A few pattern appeared as follows
  • Based on he access count alone and the number of datasets as defined above (106 total),  a first finding is that we see that 14% of those datasets have been accessed less than 100 counts, 23% for < 500 counts, 32% for < 1,000 counts, 50% for < 5,000 counts and 57% for < 10,000 access counts over a period of 10 months.
    Observation 1: there is room for some cleanup although those datasets are unlikely large (total side still being sorted)
     
  • Some dataset such as AuAu11_production,P10ih had been on storage for a while but not accessed at all with a small usage for the past 2 months (8k access) - this is the same for AuAu27_production_2011,P11id / AuAu39_production,P10ik / AuAu7_production,P10ih  but also AuAu_200_production_2014,P15ie
    Observation 2: some of those are old and it is unclear why they kept coming as data to preserve if they were not being used.
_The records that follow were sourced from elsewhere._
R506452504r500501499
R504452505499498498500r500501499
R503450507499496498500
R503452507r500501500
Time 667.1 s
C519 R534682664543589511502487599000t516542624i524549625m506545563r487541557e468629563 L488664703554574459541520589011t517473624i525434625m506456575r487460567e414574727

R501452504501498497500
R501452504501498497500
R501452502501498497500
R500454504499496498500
From a purely resource perspective, those should have been rotated out and restored whenever needed.
     

For eye guiding, below are the access count by groupings (best intent / there may be repeats of series).

Au+Au 200 series

Executive summary: Overall, all datasets are being accessed in this category modulo a few of them with a clear access activity drop in the last month (not a single access) very visible and identifiable on the graph.
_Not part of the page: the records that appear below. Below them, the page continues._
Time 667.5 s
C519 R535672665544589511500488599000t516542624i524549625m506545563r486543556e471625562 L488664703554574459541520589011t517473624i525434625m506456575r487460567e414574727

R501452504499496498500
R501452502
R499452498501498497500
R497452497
BES, special trigger series

In this category, there is a slew of small sets that are rarely acessed (all squished to the bottom) includign things like zdc_polarimetry but also things like p+Au 200 2015 (P15il) or Cu+Au production 2012 (P15ie) that has not been accessed for a month and Au+Au 62 GeV (P10ik) not accessed for 3 months+ now. The U+U production 2012 (P12id) seems to be the most popular followed by Au+Au 39 (P10ik). Not sure of the reason but the CosmicClock dataset has been regularly acessed across the entire time period.





p+p series

200 GeV

From this graph, we can see that most of the p+p 200 GeV datasets are not being accessed in the last months to the exception of only a few datasets (3 at most). Everything is below a few 1,000 access.




500 GeV

The 500 GeV datasets show a similar pattern - most datasets have not been accessed in the past month (such as p+p 500 production 2012 P13ib) and a slew of datasets have not been accessed at all in ages (only 4 are regaulrly accessed).